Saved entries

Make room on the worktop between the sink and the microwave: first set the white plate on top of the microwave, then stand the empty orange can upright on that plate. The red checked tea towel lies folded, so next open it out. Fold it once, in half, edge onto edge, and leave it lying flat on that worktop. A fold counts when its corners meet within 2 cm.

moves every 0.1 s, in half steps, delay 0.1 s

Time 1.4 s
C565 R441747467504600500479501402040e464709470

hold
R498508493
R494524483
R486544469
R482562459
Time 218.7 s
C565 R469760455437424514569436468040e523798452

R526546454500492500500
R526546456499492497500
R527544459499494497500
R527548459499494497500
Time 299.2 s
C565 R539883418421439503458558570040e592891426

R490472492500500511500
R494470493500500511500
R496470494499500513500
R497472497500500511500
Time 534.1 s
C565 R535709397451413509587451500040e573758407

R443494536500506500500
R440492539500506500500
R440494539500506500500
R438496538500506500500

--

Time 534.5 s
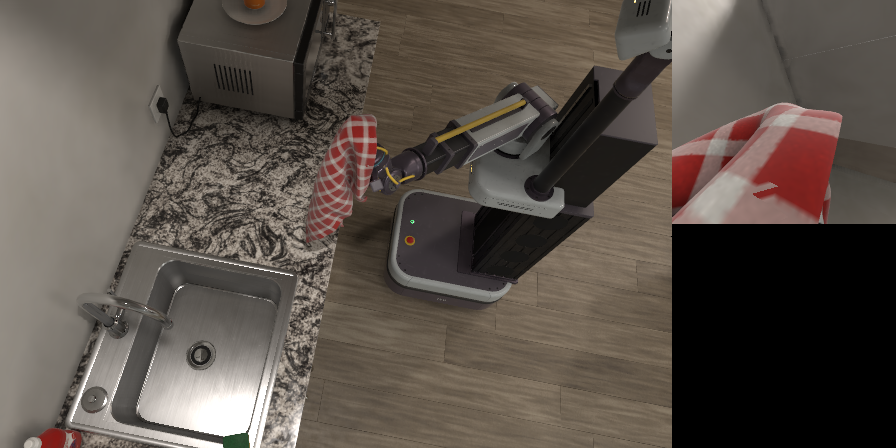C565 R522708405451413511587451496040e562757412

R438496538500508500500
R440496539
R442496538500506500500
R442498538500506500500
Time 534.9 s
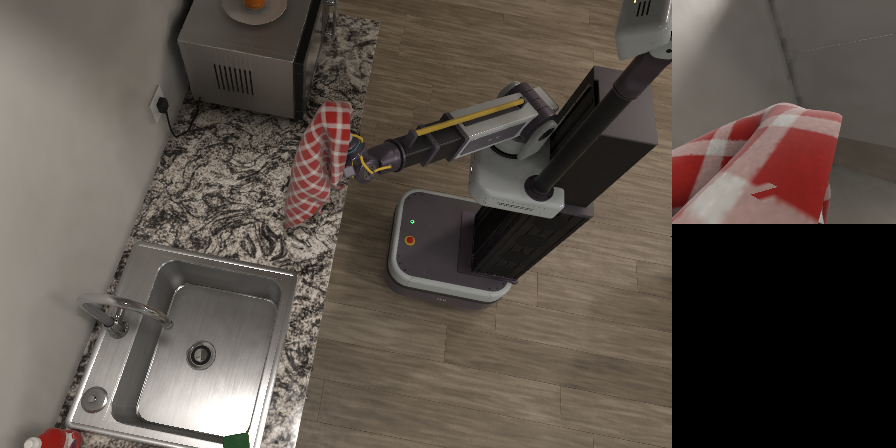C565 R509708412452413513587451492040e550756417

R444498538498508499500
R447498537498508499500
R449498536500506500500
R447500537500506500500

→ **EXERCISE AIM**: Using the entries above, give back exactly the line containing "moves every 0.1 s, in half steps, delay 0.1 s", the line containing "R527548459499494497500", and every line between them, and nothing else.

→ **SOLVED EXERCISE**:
moves every 0.1 s, in half steps, delay 0.1 s

Time 1.4 s
C565 R441747467504600500479501402040e464709470

hold
R498508493
R494524483
R486544469
R482562459
Time 218.7 s
C565 R469760455437424514569436468040e523798452

R526546454500492500500
R526546456499492497500
R527544459499494497500
R527548459499494497500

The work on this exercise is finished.